Automatic subnetwork selection strategies include: uniformly at random (RandomSubnetMask
), by largest parameter magnitudes (LargestMagnitudeSubnetMask
), and by largest marginal parameter variances (LargestVarianceDiagLaplaceSubnetMask
and LargestVarianceSWAGSubnetMask
).
In addition to that, subnetworks can also be specified manually, by listing the names of either the model parameters (ParamNameSubnetMask
) or modules (ModuleNameSubnetMask
) to perform Laplace inference over.
Extendability
To extend the laplace package, new BaseLaplace
subclasses can be designed, for example,
Laplace with a block-diagonal Hessian structure.
One can also implement custom subnetwork selection strategies as new subclasses of SubnetMask
.
Alternatively, extending or integrating backends (subclasses of curvature.curvature
) allows to provide different Hessian
approximations to the Laplace approximations.
For example, currently the curvature.BackPackInterface
based on BackPACK and curvature.AsdlInterface
based on ASDL are available.
The AsdlInterface
provides a Kronecker factored empirical Fisher while the BackPackInterface
does not, and only the BackPackInterface
provides access to Hessian approximations
for a regression (MSELoss) loss function.
Example usage
Post-hoc prior precision tuning of diagonal LA
In the following example, a pre-trained model is loaded,
then the Laplace approximation is fit to the training data
(using a diagonal Hessian approximation over all parameters),
and the prior precision is optimized with cross-validation 'CV'
.
After that, the resulting LA is used for prediction with
the 'probit'
predictive for classification.
from laplace import Laplace
# Pre-trained model
model = load_map_model()
# User-specified LA flavor
la = Laplace(model, 'classification',
subset_of_weights='all',
hessian_structure='diag')
la.fit(train_loader)
la.optimize_prior_precision(method='CV', val_loader=val_loader)

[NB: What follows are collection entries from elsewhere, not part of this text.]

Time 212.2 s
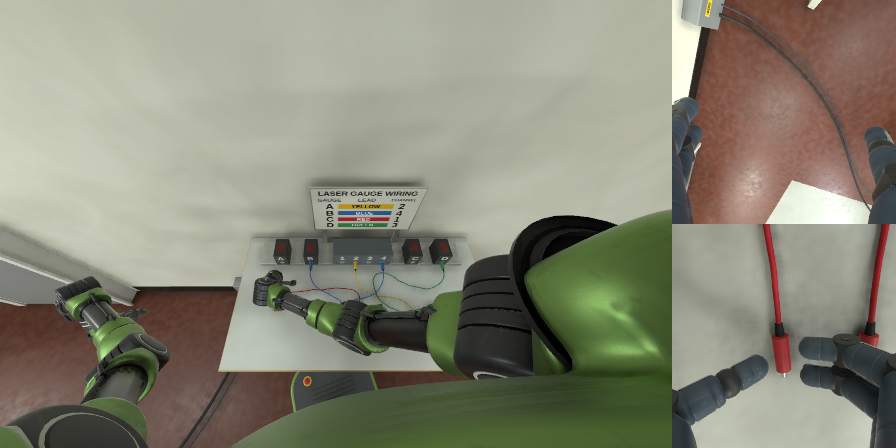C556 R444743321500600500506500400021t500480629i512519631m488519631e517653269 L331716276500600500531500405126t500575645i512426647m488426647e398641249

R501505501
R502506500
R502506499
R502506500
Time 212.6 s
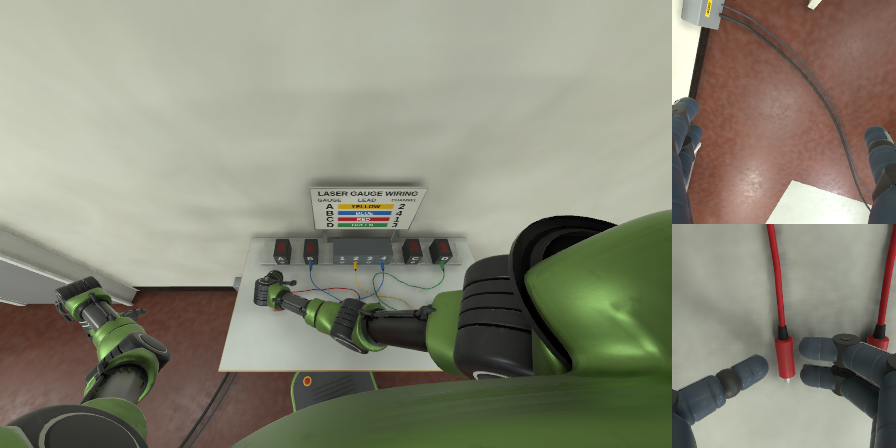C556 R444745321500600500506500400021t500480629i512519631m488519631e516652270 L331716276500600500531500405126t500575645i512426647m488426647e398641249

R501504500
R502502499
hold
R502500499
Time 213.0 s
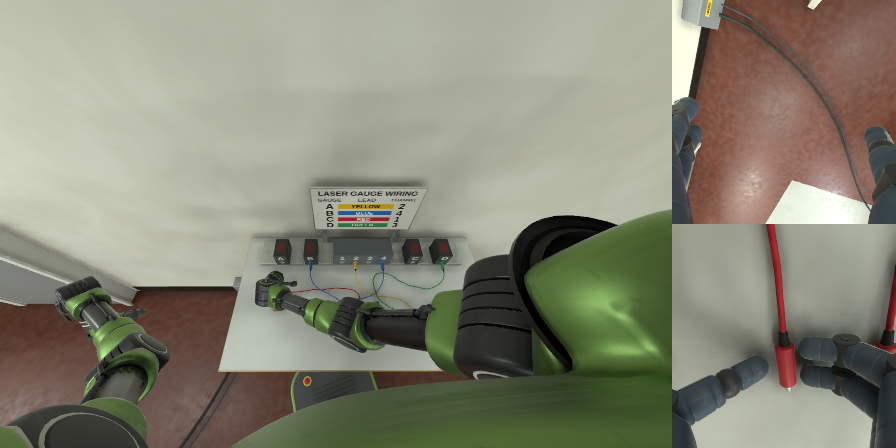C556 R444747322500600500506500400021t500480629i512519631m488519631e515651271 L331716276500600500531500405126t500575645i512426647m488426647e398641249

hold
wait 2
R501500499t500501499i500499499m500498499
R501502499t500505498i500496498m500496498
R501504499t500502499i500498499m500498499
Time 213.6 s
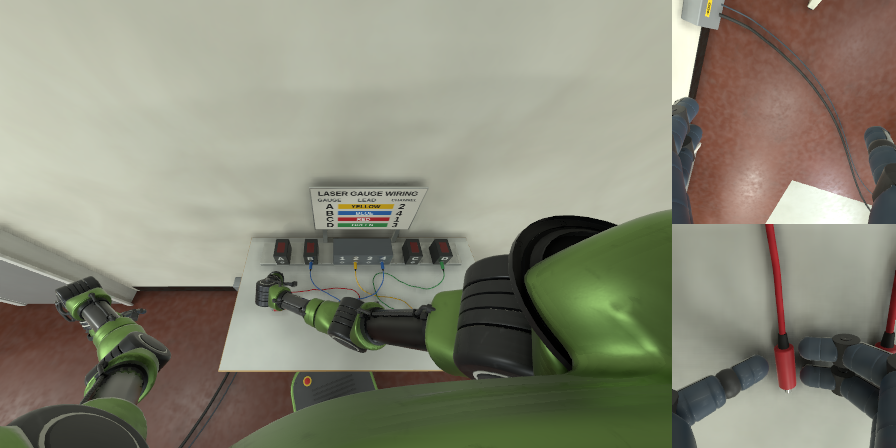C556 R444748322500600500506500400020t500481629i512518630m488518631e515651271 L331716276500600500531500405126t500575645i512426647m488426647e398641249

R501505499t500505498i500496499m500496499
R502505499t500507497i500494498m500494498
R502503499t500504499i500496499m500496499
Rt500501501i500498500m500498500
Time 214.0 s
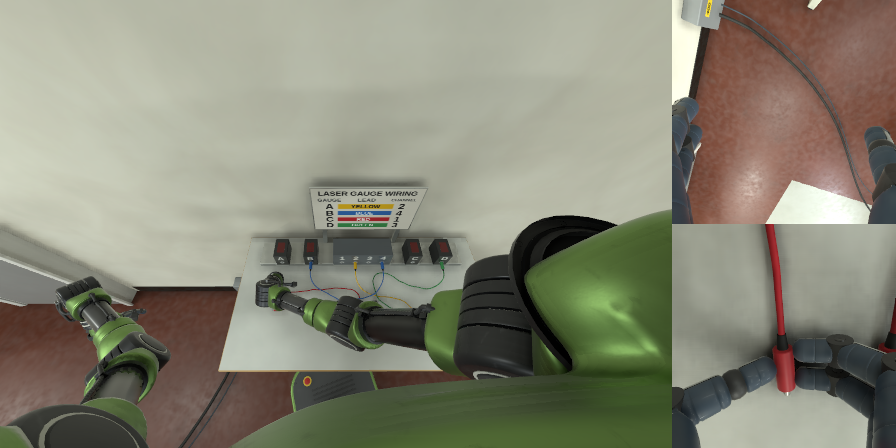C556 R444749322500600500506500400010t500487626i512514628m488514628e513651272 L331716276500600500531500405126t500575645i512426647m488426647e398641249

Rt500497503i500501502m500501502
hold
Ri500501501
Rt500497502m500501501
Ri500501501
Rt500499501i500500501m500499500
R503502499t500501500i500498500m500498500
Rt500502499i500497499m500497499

# User-specified predictive approx.
pred = la(x, link_approx='probit')
Differentiating the log marginal likelihood w.r.t. hyperparameters
The marginal likelihood can be used for model selection [10] and is differentiable for continuous hyperparameters like the prior precision or observation noise. Here, we fit the library default, KFAC last-layer LA and differentiate the log marginal likelihood.
from laplace import Laplace
# Un- or pre-trained model
model = load_model()
# Default to recommended last-layer KFAC LA:
la = Laplace(model, likelihood='regression')
la.fit(train_loader)
# ML w.r.t. prior precision and observation noise
ml = la.log_marginal_likelihood(prior_prec, obs_noise)
ml.backward()
Applying the LA over only a subset of the model parameters
This example shows how to fit the Laplace approximation over only a subnetwork within a neural network (while keeping all other parameters fixed at their MAP estimates), as proposed in [11]. It also exemplifies different ways to specify the subnetwork to perform inference over.
from laplace import Laplace
# Pre-trained model
model = load_model()
# Examples of different ways to specify the subnetwork
# via indices of the vectorized model parameters
#
# Example 1: select the 128 parameters with the largest magnitude
from laplace.utils import LargestMagnitudeSubnetMask
subnetwork_mask = LargestMagnitudeSubnetMask(model, n_params_subnet=128)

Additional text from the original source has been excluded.